Tras el derribo de un proyectil en Turquía, el Gobierno de Ankara y la cúpula de la Alianza Atlántica exigen explicaciones a Teherán por la violación del espacio aéreo.
Un nuevo episodio de hostilidad aérea ha sacudido la estabilidad en Medio Oriente y el flanco sur de la OTAN. Un misil lanzado desde Irán fue derribado por las fuerzas de la Alianza mientras sobrevolaba suelo turco, lo que ha provocado una inmediata reacción diplomática de los países miembros. El secretario general de la OTAN calificó la acción como «una provocación injustificada» que pone en riesgo la paz internacional y la soberanía de las naciones vecinas.
El gobierno turco emitió una enérgica protesta a través de su Ministerio de Relaciones Exteriores, señalando que la seguridad de sus ciudadanos es innegociable.
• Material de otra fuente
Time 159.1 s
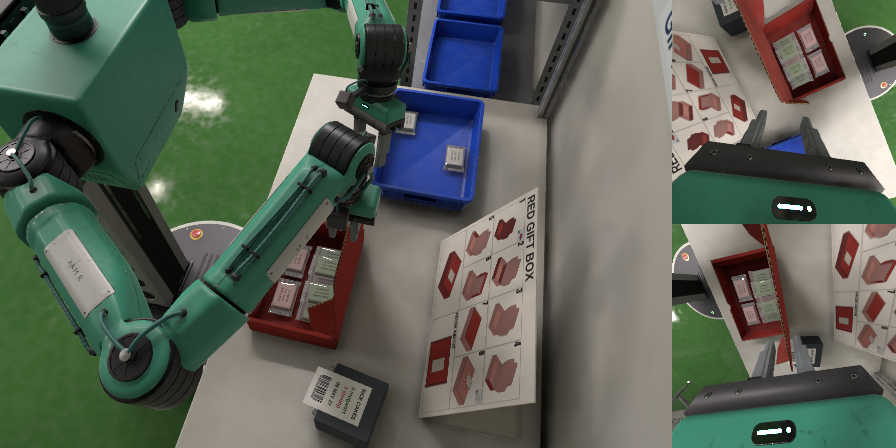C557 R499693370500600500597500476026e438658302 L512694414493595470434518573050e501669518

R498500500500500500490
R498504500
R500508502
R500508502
El incidente ha reactivado el debate sobre la necesidad de modernizar los escudos antimisiles en Europa del Este y Asia Menor. Mientras tanto, las fuerzas armadas de Turquía permanecen en estado de alerta máxima, coordinando sus movimientos con el comando central de la coalición para prevenir nuevas incursiones.
La situación ha generado una rápida respuesta de las potencias occidentales, que han solicitado una sesión especial en el Consejo de Seguridad de la ONU. Expertos en geopolítica advierten que la repetición de estos lanzamientos desde Irán busca medir la capacidad de respuesta y la cohesión de la OTAN en un contexto global volátil. Las próximas 48 horas serán cruciales para determinar si la vía diplomática logra contener la crisis o si se implementarán sanciones adicionales contra el régimen de Teherán.